U.S. Supreme Court: The Fourth Amendment Lives!

Today the United States Supereme Court struck a blow for liberty and our rights under the Fourth Amendment in Arizona v. Gant. In a 5-4 decision, the Court held that police do not have the automatic right to search an automobile after the arrest of its occupant(s).  This decision will have a wide ranging effect on police who up until now have beleived that they may search your vehicle if they can arrest you for even the most minor offense. In the case of Mr. Gant, he was arrested for driving with a suspended license, which the police then used as a pretext to search his entire car! When the police officer who conducted the search was asked during Mr. Gant’s supression hearing why the search was conducted, he stated: “Because the law says we can do it.” Thankfully, that is no longer the case.

April 13, 2009

Minnesota DWI Laws: Guilty Until Proven Innocent

A recent Star Tribune article highlights the absurdity and wastefulness of the system of DWI sanctions in Minnesota. Currently, drivers have their licenses revoked immediately, prior to having their day in court or an opportunity to defend themselves. A driver who feels that his license should not have been revoked is required to sue the Commissioner of Public Safety in civil court in order to bring the case in front of a judge. In many cases, however, the driver must wait months for a day in court and  are without the ability to drive the entire time! In this way, drivers who are later found “not guilty” by a judge are still punished by the immediate loss of license. Furthermore, this system forces drivers to litigate the same issues twice, typically at two different times, and in front of two different judges. Is it wise to be spending out tax dollars on two sets of judges and two sets of attorneys for the government, simply in an effort to punish people before they are convicted of a crime?

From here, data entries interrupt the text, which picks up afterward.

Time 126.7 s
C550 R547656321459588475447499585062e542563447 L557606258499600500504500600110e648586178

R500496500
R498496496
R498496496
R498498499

A proposal in the Minnesota House of Representatives would give people accused of DWI the chance to defend themselves in court before being punished with the loss of their drivers license. Predictably, MADD and other zealots are against this common sense change.

March 24, 2009

Minnesota Court of Appeals: Sleeping In Your Car = Driving Drunk

In yet another overreach, the Minnesota Court of Appeals today held that a person found asleep in his car, with no intention of driving, can still be convicted of a DWI. Once again, the courts and prosecutors have decided that the rights of citizens and the common sense application of laws are to be ingnored when it comes to those accused of DWI.  In this case the court is sending the clear message that people should risk driving home after drinking, rather than sleeping it off in a safely parked car until morning. Instead of increasing road safety, the Court of Appeals just made roads more dangerous.